Inclinons-nous donc, et reprenons la suite du sacré récit, avec un joyeux rire; car cette édifiante Genèse ne manque vraiment pas de gaîté.

Si le lecteur le veut bien, nous allons nous reporter par la pensée à ce merveilleux jardin d’Éden, où quatre grands fleuves provenant d’une seule fontaine roulent leurs eaux. Il nous semble voir Adam, se promenant dans sa propriété et se livrant aux douceurs du far-niente.

Voici quel pourrait être son monologue:

«— Je suis l’homme, et j’ai pour nom Adam; ce qui veut dire, paraît-il, «terre rouge», attendu que j’ai été fabriqué avec de l’argile, comme une vulgaire poterie… Quel est mon âge?… Je suis né il y a cinq jours; mais, selon un vieux proverbe, on a l’âge que l’on paraît. Et voilà pourquoi je puis dire qu’en réalité je suis né à l’âge de vingt-huit ans, avec toutes mes dents… Non; pas avec toutes mes dents… Il me manque encore les dents de sagesse…
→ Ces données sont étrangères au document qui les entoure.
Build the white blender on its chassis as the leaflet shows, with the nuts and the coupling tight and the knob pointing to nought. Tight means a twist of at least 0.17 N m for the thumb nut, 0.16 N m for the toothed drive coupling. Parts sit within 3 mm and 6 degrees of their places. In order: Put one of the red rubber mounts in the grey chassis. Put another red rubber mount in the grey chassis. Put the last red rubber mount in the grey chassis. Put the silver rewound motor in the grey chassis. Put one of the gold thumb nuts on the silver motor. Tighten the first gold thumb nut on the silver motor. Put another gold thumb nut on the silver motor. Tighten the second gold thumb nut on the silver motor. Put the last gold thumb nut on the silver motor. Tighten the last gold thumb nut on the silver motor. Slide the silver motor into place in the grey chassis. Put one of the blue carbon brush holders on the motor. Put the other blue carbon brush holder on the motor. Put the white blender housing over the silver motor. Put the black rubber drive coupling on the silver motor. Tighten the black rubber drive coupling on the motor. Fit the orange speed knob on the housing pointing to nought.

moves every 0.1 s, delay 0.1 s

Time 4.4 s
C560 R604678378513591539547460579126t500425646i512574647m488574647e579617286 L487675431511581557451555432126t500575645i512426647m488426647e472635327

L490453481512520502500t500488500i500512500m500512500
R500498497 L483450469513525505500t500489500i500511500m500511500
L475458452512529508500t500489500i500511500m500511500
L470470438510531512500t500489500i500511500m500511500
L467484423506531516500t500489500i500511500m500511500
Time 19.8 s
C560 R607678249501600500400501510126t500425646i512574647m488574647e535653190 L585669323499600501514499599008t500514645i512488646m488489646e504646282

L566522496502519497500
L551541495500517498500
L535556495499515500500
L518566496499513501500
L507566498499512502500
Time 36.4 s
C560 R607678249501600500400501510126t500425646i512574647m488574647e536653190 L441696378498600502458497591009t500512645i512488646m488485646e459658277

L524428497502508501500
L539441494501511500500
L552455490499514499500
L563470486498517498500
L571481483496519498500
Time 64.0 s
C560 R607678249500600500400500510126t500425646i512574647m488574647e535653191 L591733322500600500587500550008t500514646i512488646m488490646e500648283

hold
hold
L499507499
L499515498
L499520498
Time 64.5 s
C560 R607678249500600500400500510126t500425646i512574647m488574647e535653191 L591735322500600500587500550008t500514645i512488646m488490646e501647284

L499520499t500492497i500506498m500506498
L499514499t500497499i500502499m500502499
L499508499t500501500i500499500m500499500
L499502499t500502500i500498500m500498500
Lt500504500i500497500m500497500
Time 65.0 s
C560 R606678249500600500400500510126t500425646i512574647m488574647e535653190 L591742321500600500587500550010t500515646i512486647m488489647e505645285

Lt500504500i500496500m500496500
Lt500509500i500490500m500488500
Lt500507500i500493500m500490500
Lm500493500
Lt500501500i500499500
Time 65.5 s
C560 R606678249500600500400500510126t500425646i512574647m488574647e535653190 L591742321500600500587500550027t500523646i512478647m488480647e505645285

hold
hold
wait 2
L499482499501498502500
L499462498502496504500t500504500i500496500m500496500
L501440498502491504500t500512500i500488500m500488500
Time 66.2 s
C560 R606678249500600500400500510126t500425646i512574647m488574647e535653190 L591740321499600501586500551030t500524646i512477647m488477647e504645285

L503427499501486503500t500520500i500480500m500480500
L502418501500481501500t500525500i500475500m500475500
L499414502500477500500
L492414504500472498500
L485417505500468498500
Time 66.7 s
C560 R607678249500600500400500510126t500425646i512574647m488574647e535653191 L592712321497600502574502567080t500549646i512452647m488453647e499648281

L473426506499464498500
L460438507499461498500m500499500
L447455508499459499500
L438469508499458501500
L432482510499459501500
Très bien constitué, hein?… Dame! comment pourrais-je ne pas être un bel individu, puisque, sauf l’âge et la barbe, je suis la fidèle copie du seigneur Jéhovah, l’être le plus épatamment chic qui existe dans l’univers?… Voyez-moi cette santé, ces bras robustes, ces jarrets d’acier, des nerfs à en revendre, et, avec ça, le teint frais… Pas le moindre rhumatisme… Je dis zut aux maladies… Je n’ai même pas à craindre la petite vérole; papa Bon Dieu m’a fabriqué tout vacciné… Aussi, ce que je me gobe!… et je n’ai pas tort…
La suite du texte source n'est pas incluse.